Thanks for the review comments Dave. With the commit:a4c74ddd5ea3db53fc73d29c222b22656a7d05be, I see this has been taken care in mark_reserved_regions_for_nid(). In that case we may only need the change made in reserve_bootmem_node().

Hello Andrew,
Could you please consider the following patch instead of the original patch in this thread.
Thanks,


When booted with crashkernel=224M@32M or any memory size less than this, the system boots properly. The system comes up with two nodes (0-256M and 256M-4GB). The crashkernel memory reservation spans across these two nodes. The mark_reserved_regions_for_nid() in arch/powerpc/numa.c resizes the reserved part of the memory within it as...

if (end_pfn > node_ar.end_pfn)
reserve_size = (node_ar.end_pfn << PAGE_SHIFT)
- (start_pfn << PAGE_SHIFT);

but the reserve_bootmem_node() in mm/bootmem.c raises the pfn value of end

end = PFN_UP(physaddr + size);

This causes end to get a value past the last page in the 0-256M node. The following change restricts the value of end if it exceeds the last pfn in a given node.

Signed-off-by: Chandru S <[email protected]>
Cc: Dave Hansen <[email protected]>
---

mm/bootmem.c | 4 ++++
1 file changed, 4 insertions(+)


--- linux-2.6.28/mm/bootmem.c.orig 2009-01-05 20:42:12.000000000 +0530
+++ linux-2.6.28/mm/bootmem.c 2009-01-05 20:43:53.000000000 +0530
@@ -375,10 +375,14 @@ int __init reserve_bootmem_node(pg_data_
unsigned long size, int flags)
{
unsigned long start, end;
+ bootmem_data_t *bdata = pgdat->bdata;

start = PFN_DOWN(physaddr);
end = PFN_UP(physaddr + size);

+ if (end > bdata->node_low_pfn)
+ end = bdata->node_low_pfn;
+
return mark_bootmem_node(pgdat->bdata, start, end, 1, flags);
}

2009-01-05 16:30:49

by Dave Hansen

[permalink] [raw]
Subject: Re: 2.6.28-rc9 panics with crashkernel=256M while booting

On Mon, 2009-01-05 at 19:19 +0530, Chandru wrote:
> On Tuesday 30 December 2008 03:06:07 Dave Hansen wrote:
> When booted with crashkernel=224M@32M or any memory size less than
> this, the system boots properly. The system comes up with two nodes
> (0-256M and 256M-4GB). The crashkernel memory reservation spans across
> these two nodes. The mark_reserved_regions_for_nid() in
> arch/powerpc/numa.c resizes the reserved part of the memory within it
> as...
>
> if (end_pfn > node_ar.end_pfn)
> reserve_size = (node_ar.end_pfn << PAGE_SHIFT)
> - (start_pfn << PAGE_SHIFT);
>
> but the reserve_bootmem_node() in mm/bootmem.c raises the pfn value of
> end
>
> end = PFN_UP(physaddr + size);
>
> This causes end to get a value past the last page in the 0-256M node.
> The following change restricts the value of end if it exceeds the last
> pfn in a given node.

OK, I had to think about this for a good, long time. That's bad. :)

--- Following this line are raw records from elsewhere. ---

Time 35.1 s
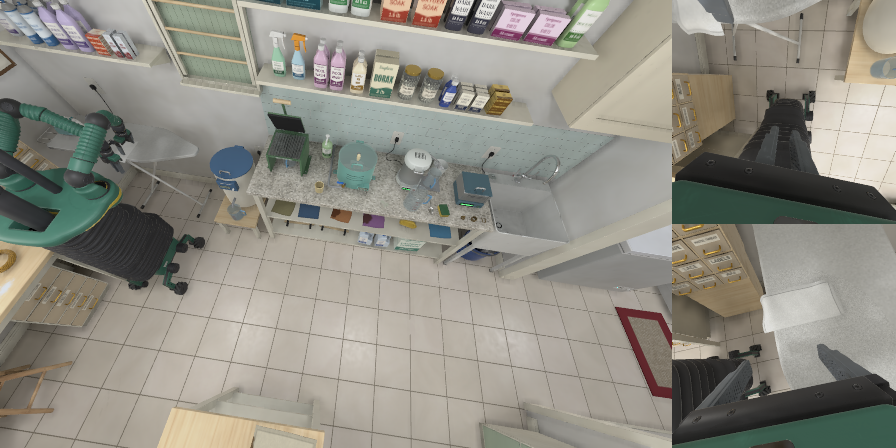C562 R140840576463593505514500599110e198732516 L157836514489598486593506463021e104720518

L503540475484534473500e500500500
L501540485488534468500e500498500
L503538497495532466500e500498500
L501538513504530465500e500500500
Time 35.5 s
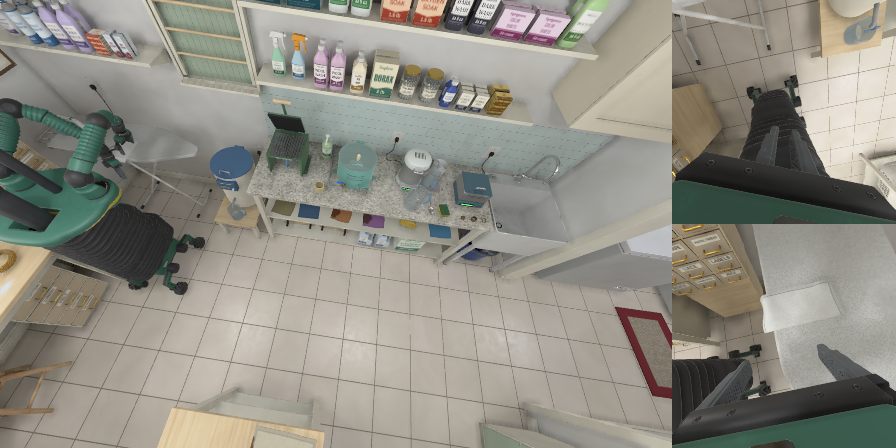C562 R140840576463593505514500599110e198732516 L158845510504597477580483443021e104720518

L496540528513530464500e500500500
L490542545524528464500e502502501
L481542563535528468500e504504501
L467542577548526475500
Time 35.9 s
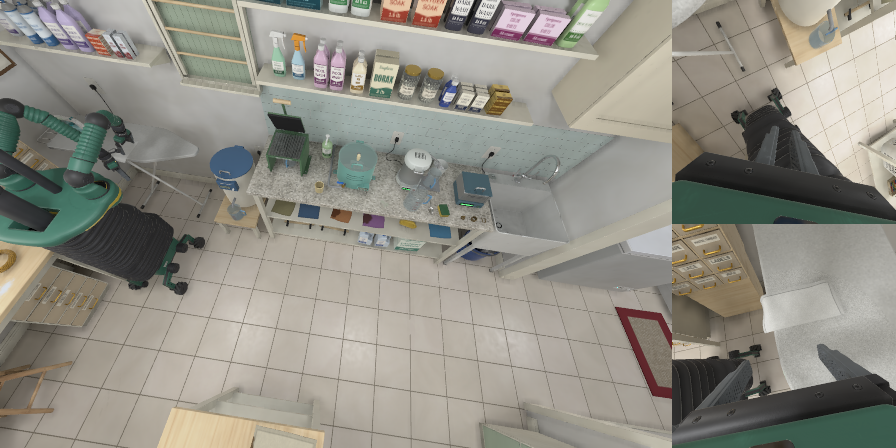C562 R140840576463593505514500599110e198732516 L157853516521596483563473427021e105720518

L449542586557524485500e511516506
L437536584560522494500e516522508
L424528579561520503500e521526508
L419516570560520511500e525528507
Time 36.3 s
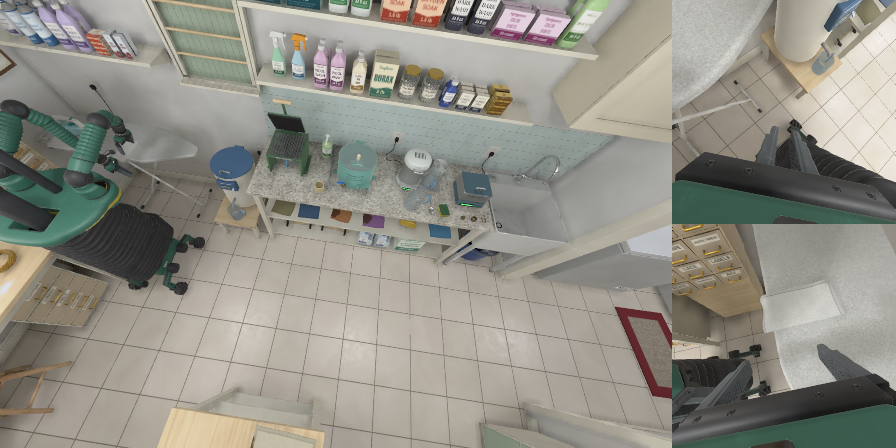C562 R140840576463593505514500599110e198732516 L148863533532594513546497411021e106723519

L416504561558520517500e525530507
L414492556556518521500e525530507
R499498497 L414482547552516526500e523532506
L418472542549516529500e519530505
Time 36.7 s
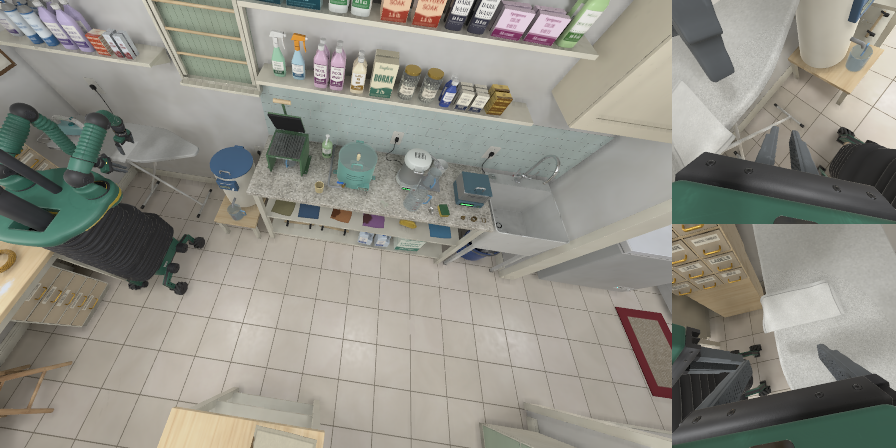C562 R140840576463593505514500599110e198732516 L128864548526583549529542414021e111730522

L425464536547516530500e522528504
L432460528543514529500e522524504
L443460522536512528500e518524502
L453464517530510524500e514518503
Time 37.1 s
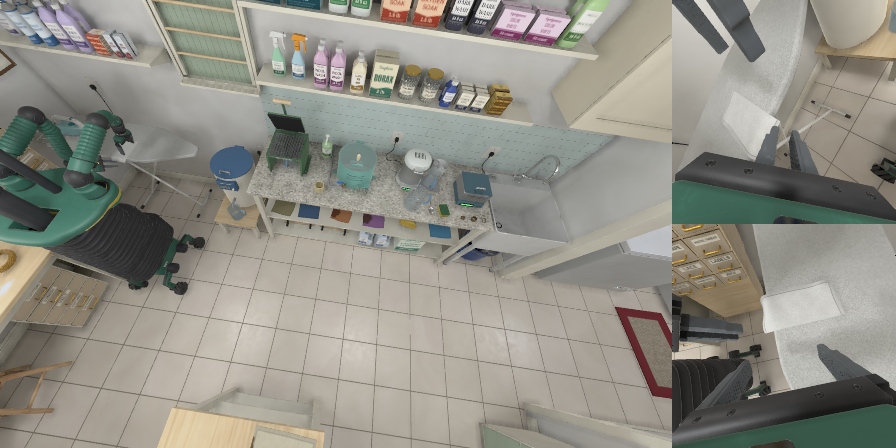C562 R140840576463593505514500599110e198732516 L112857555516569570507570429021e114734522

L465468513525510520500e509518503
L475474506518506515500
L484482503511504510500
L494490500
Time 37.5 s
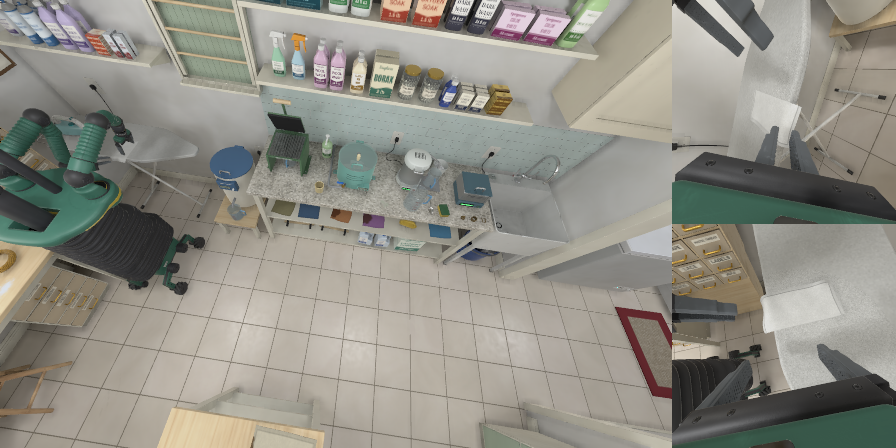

There are two things that we're dealing with here: "active regions" and
the NODE_DATA's. The if() you've pasted above resizes the reservation
so that it fits into the current active region. However, as you noted,
we haven't resized it so that it fits into the NODE_DATA() that we're
looking at. We call into the bootmem code, and BUG_ON().

The thing I don't like about this is that it might hide bugs in other
callers. This really is a ppc-specific thing and, although what you
wrote will fix the bug on ppc, it will probably cause someone in the
future to call reserve_bootmem_node() with too large a reservation and
get a silent failure (not reserving the requested size) back.

We really do need to go take a hard look at the whole interaction
between lmb's, node active regions, and the NUMA code some day. It has
kinda grown to be a bit ungainly.

How about we just consult the NODE_DATA() in
mark_reserved_regions_for_nid() instead of reserve_bootmem_node()?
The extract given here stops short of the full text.